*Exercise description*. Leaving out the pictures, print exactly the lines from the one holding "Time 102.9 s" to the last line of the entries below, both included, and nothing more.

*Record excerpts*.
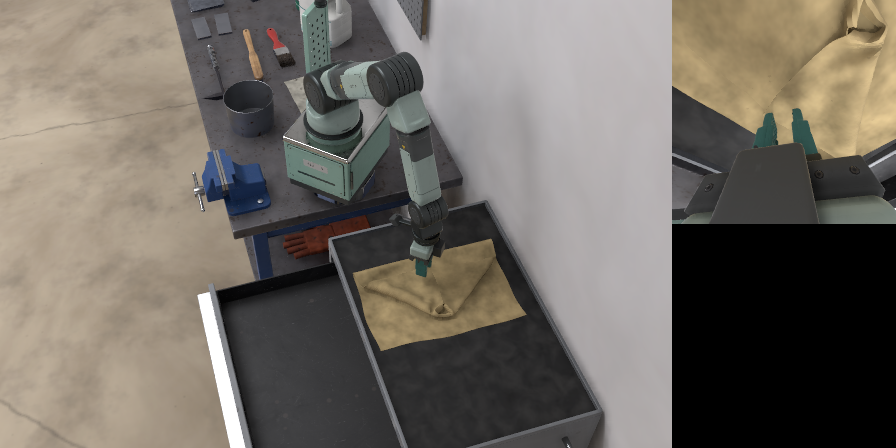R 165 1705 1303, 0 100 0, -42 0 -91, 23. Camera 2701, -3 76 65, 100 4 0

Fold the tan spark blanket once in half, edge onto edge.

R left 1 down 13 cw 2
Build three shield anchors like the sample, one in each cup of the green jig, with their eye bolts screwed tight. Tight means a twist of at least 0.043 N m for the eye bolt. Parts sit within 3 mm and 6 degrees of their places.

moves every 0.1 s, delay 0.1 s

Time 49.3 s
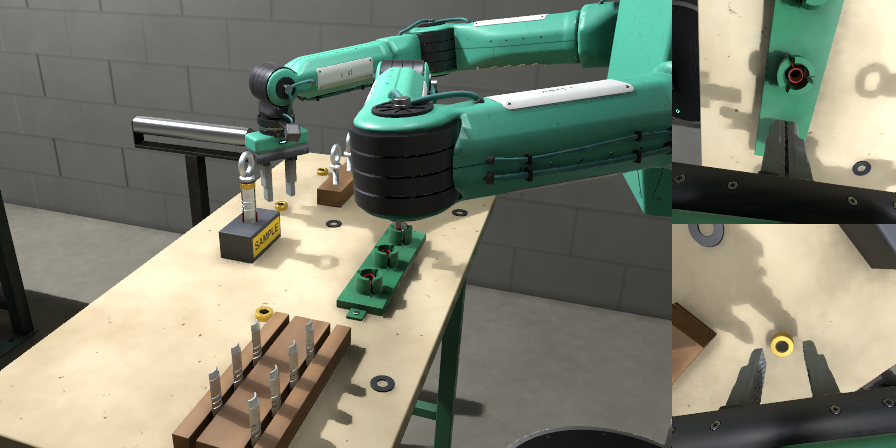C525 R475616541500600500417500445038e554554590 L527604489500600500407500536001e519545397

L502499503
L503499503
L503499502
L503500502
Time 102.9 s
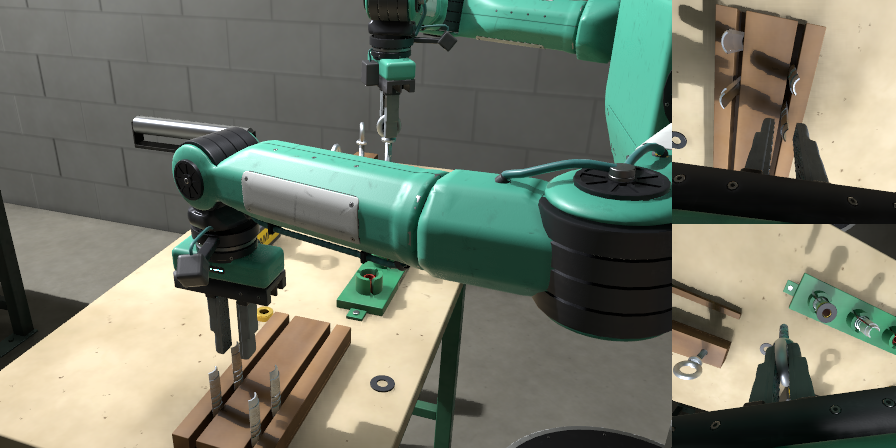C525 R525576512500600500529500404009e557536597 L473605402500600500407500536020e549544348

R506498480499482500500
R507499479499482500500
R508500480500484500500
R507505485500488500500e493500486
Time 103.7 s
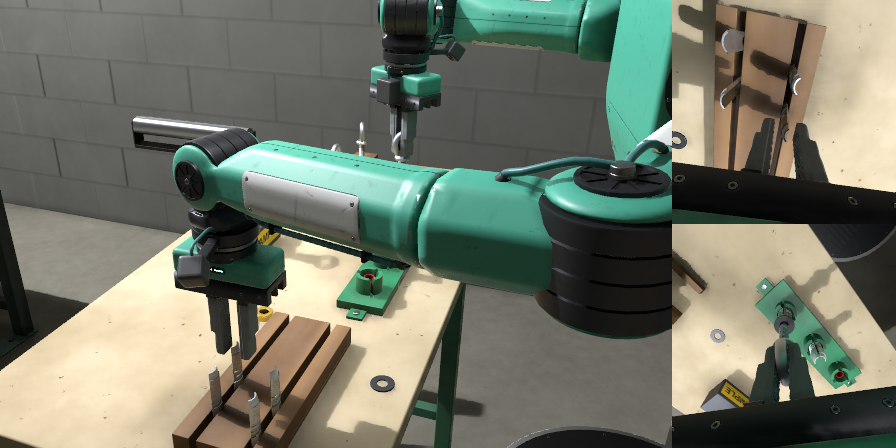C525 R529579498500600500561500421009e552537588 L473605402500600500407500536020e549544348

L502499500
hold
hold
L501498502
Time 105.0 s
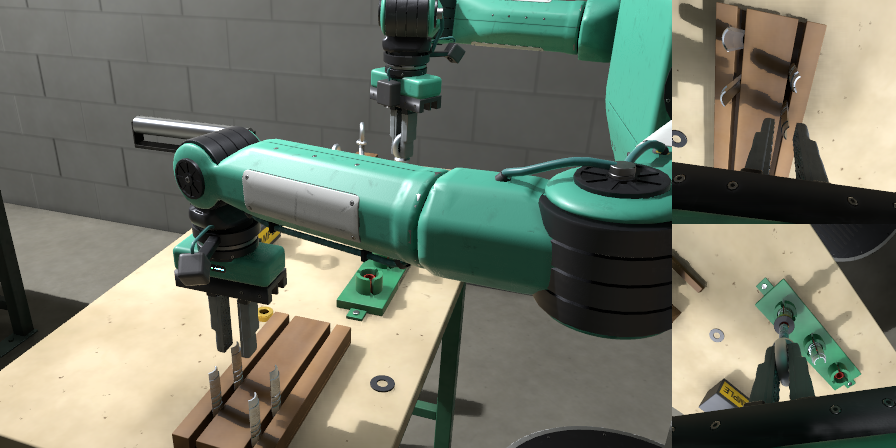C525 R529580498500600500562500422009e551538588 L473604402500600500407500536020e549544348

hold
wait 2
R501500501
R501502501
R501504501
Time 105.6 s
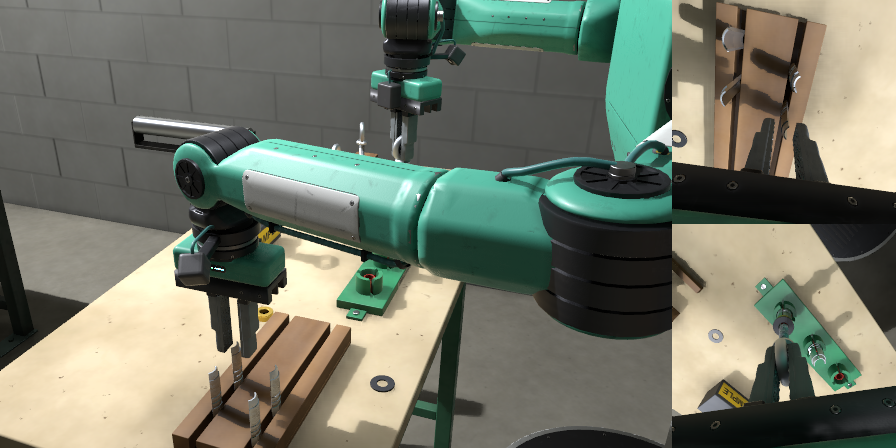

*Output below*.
Time 102.9 s
C525 R525576512500600500529500404009e557536597 L473605402500600500407500536020e549544348

R506498480499482500500
R507499479499482500500
R508500480500484500500
R507505485500488500500e493500486
Time 103.7 s
C525 R529579498500600500561500421009e552537588 L473605402500600500407500536020e549544348

L502499500
hold
hold
L501498502
Time 105.0 s
C525 R529580498500600500562500422009e551538588 L473604402500600500407500536020e549544348

hold
wait 2
R501500501
R501502501
R501504501
Time 105.6 s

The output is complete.